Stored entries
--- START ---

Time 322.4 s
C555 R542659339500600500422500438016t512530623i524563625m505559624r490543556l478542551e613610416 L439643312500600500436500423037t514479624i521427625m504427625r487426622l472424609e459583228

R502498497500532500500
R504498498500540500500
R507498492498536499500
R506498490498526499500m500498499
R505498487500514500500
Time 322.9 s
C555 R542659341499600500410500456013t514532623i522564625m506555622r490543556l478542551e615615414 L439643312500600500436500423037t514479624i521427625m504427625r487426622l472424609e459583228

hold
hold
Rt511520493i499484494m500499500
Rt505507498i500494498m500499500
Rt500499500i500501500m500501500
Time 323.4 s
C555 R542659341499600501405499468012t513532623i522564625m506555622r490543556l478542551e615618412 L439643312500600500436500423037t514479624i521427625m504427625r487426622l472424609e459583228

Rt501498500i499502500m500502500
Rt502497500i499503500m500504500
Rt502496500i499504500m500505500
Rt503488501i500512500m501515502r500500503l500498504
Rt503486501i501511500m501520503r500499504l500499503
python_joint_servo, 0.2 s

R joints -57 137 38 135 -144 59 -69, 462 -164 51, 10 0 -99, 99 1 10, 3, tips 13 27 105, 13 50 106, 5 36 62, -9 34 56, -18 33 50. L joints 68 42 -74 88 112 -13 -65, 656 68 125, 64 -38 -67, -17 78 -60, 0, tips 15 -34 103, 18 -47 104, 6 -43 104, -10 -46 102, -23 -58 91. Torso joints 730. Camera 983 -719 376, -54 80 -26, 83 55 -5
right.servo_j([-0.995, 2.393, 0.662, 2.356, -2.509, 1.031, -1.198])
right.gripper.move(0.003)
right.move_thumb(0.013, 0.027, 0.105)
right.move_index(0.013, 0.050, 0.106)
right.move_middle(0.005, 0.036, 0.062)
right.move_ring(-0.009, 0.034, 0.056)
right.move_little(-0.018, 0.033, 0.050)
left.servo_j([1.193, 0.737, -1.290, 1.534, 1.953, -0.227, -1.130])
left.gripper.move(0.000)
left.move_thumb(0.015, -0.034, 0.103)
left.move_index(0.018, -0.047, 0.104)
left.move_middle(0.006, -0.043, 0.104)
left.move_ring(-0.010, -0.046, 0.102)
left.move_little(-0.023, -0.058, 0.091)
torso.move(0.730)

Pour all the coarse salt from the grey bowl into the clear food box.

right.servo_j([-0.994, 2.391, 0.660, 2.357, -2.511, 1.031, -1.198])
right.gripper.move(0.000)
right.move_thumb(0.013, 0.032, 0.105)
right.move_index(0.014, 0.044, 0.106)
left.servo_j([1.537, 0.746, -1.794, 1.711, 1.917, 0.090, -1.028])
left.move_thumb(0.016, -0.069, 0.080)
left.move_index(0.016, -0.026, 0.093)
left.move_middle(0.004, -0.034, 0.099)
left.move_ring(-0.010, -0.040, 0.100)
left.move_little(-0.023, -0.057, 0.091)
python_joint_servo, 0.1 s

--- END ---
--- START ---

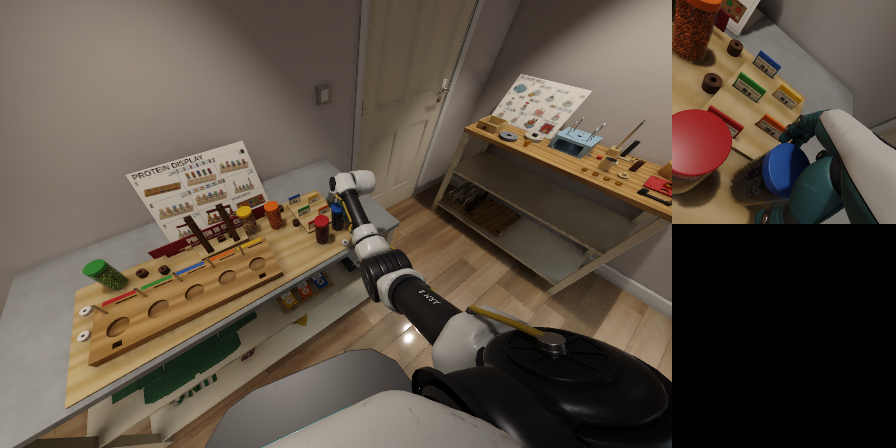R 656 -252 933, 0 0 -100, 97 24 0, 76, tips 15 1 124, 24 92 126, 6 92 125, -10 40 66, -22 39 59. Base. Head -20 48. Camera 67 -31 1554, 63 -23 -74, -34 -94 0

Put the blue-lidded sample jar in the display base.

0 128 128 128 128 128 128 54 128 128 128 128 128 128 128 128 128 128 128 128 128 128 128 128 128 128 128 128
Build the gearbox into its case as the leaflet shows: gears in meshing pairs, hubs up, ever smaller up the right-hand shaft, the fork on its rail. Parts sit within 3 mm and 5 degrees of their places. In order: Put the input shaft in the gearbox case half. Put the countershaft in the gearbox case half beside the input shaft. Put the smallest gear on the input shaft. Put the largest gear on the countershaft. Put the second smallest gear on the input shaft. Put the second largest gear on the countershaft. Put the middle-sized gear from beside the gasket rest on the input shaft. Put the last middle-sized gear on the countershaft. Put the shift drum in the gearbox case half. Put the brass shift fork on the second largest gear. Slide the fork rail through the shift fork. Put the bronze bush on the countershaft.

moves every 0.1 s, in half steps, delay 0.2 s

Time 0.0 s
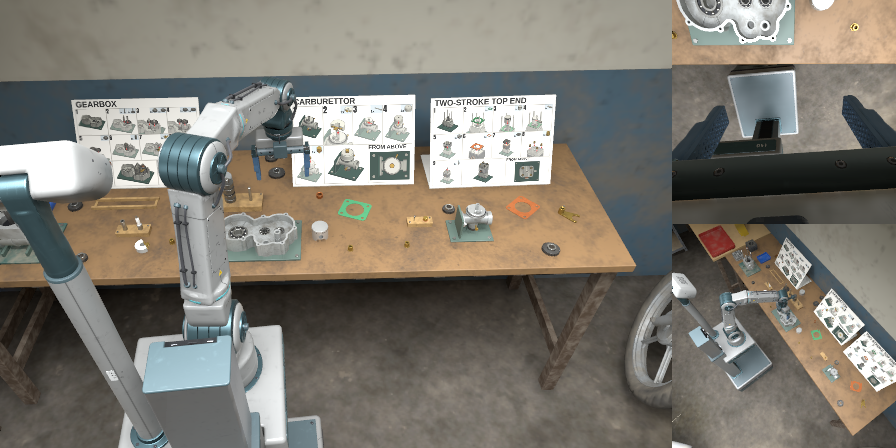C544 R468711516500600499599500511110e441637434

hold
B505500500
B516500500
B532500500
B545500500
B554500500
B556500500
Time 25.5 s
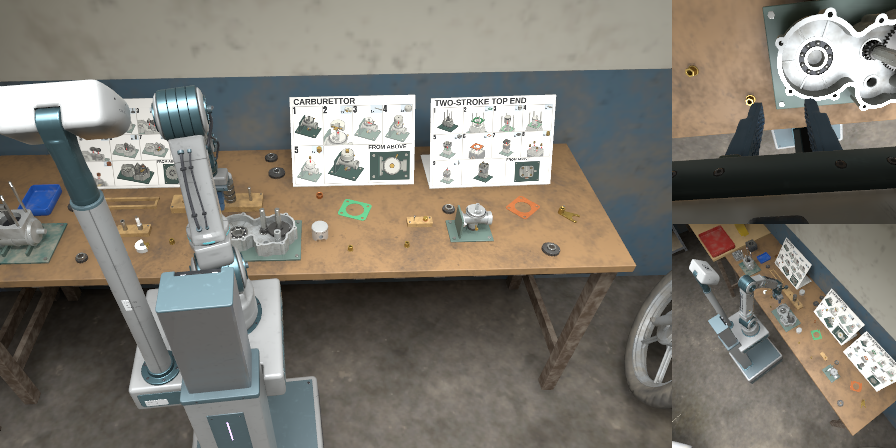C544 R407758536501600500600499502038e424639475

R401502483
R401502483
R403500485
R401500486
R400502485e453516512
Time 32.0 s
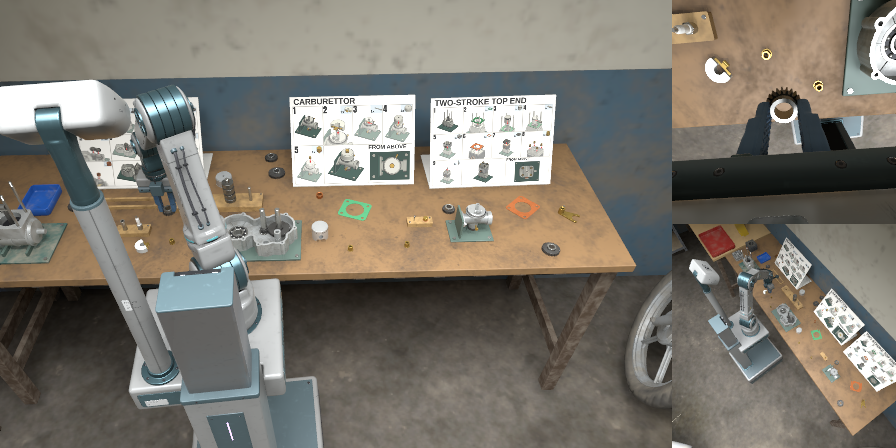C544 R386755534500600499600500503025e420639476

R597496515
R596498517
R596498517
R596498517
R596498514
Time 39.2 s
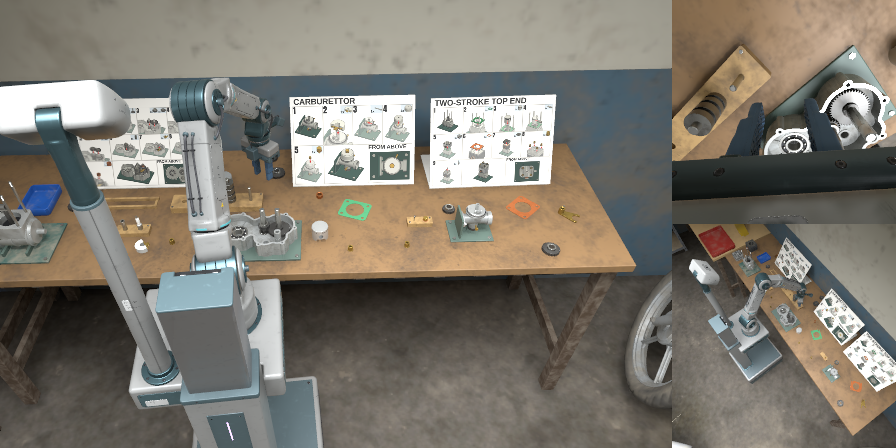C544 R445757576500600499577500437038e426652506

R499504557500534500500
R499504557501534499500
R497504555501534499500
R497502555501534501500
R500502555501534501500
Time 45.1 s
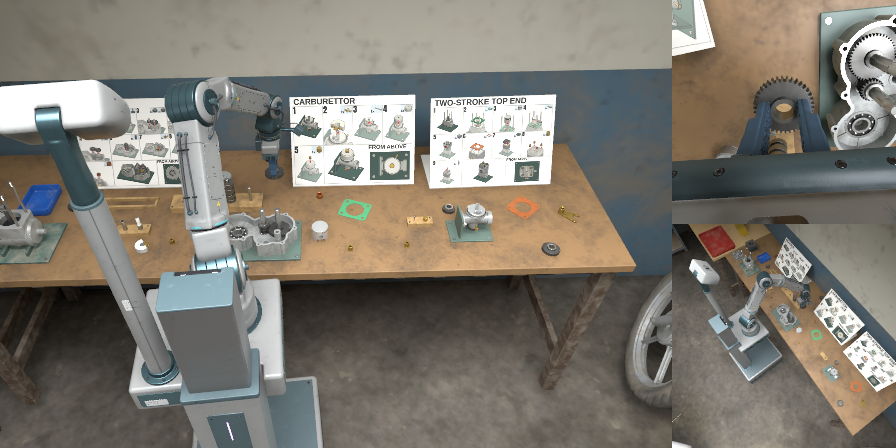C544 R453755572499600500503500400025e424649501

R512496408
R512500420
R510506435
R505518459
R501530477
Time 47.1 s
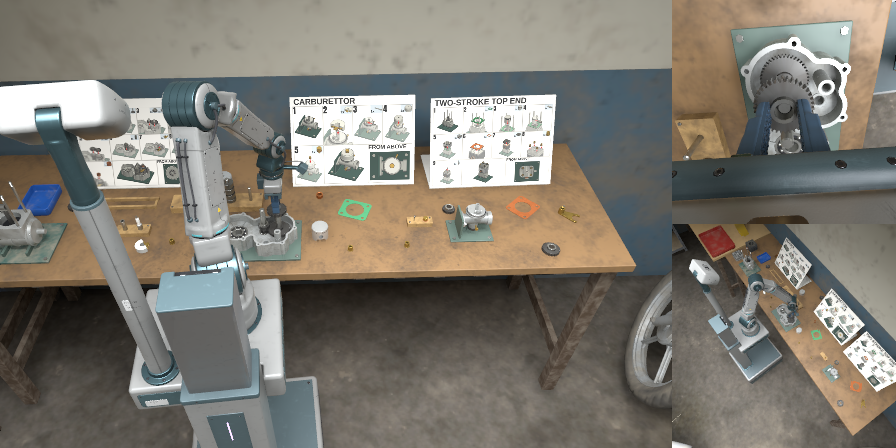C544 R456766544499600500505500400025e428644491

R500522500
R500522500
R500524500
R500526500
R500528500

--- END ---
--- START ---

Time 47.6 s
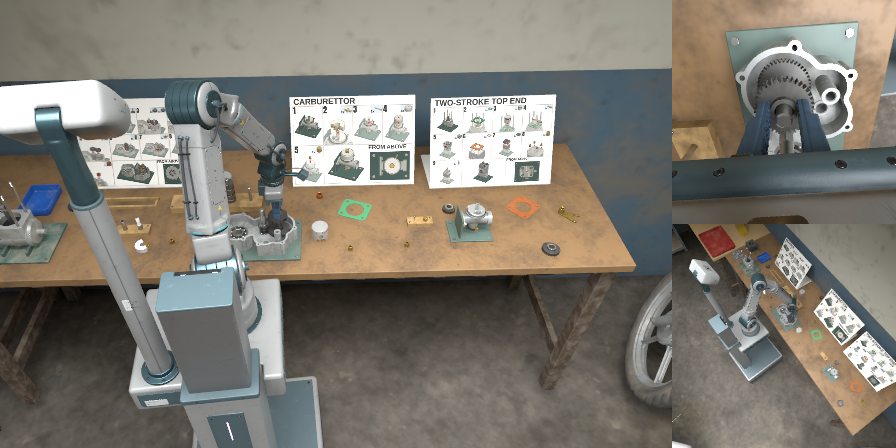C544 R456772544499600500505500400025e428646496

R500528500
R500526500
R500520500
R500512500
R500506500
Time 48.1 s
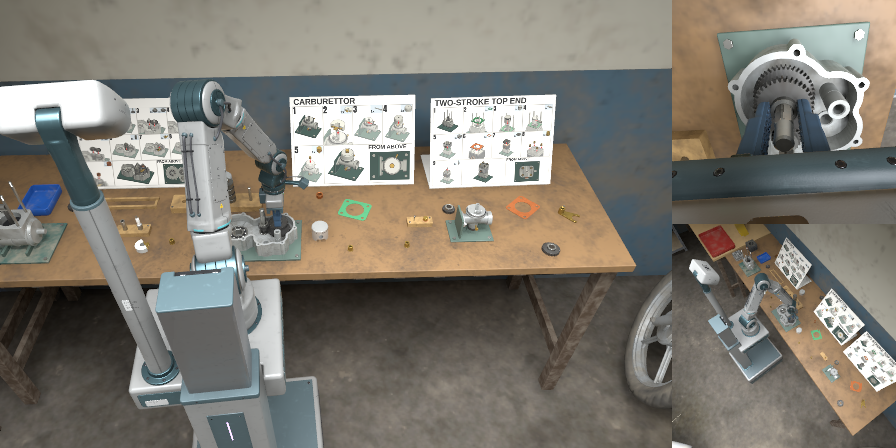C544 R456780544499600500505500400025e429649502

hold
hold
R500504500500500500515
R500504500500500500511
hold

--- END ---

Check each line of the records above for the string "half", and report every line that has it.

Build the gearbox into its case as the leaflet shows: gears in meshing pairs, hubs up, ever smaller up the right-hand shaft, the fork on its rail. Parts sit within 3 mm and 5 degrees of their places. In order: Put the input shaft in the gearbox case half. Put the countershaft in the gearbox case half beside the input shaft. Put the smallest gear on the input shaft. Put the largest gear on the countershaft. Put the second smallest gear on the input shaft. Put the second largest gear on the countershaft. Put the middle-sized gear from beside the gasket rest on the input shaft. Put the last middle-sized gear on the countershaft. Put the shift drum in the gearbox case half. Put the brass shift fork on the second largest gear. Slide the fork rail through the shift fork. Put the bronze bush on the countershaft.
moves every 0.1 s, in half steps, delay 0.2 s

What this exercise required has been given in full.